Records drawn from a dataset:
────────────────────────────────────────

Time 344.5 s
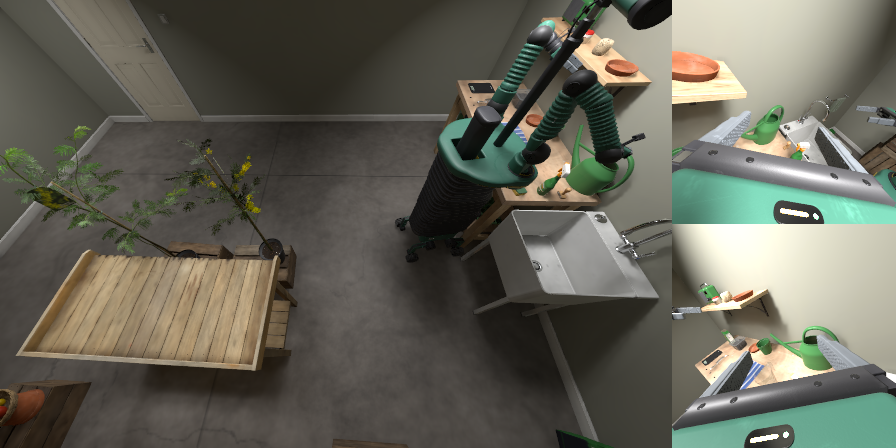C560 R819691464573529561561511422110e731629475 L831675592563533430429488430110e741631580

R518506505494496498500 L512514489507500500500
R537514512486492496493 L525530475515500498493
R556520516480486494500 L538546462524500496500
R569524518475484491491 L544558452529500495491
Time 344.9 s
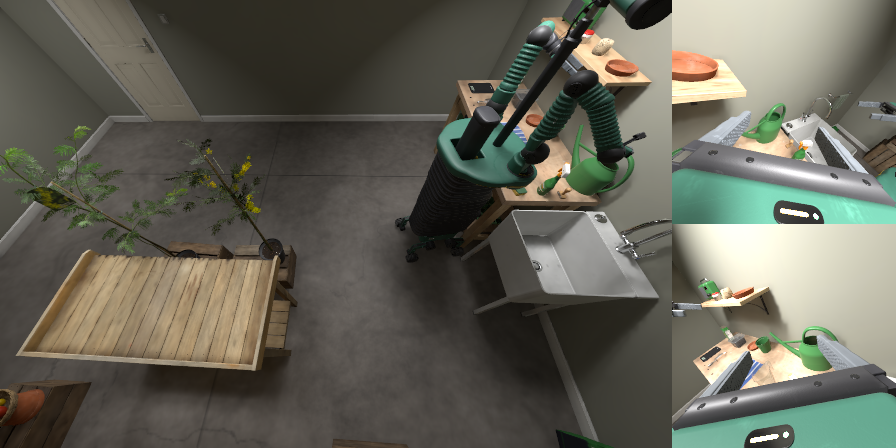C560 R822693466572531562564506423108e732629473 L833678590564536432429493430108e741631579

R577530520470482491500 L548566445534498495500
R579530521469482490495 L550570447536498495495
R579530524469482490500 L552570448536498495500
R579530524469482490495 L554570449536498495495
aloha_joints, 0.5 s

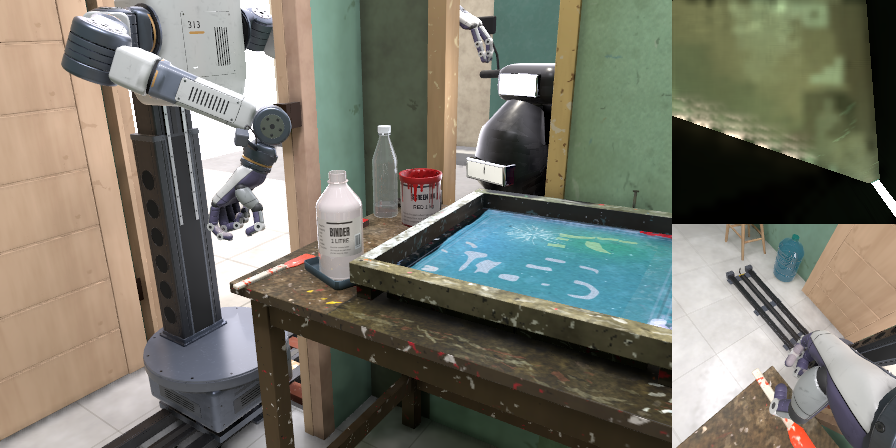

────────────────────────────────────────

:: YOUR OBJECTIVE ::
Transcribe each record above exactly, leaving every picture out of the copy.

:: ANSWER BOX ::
Time 344.5 s
C560 R819691464573529561561511422110e731629475 L831675592563533430429488430110e741631580

R518506505494496498500 L512514489507500500500
R537514512486492496493 L525530475515500498493
R556520516480486494500 L538546462524500496500
R569524518475484491491 L544558452529500495491
Time 344.9 s
C560 R822693466572531562564506423108e732629473 L833678590564536432429493430108e741631579

R577530520470482491500 L548566445534498495500
R579530521469482490495 L550570447536498495495
R579530524469482490500 L552570448536498495500
R579530524469482490495 L554570449536498495495
aloha_joints, 0.5 s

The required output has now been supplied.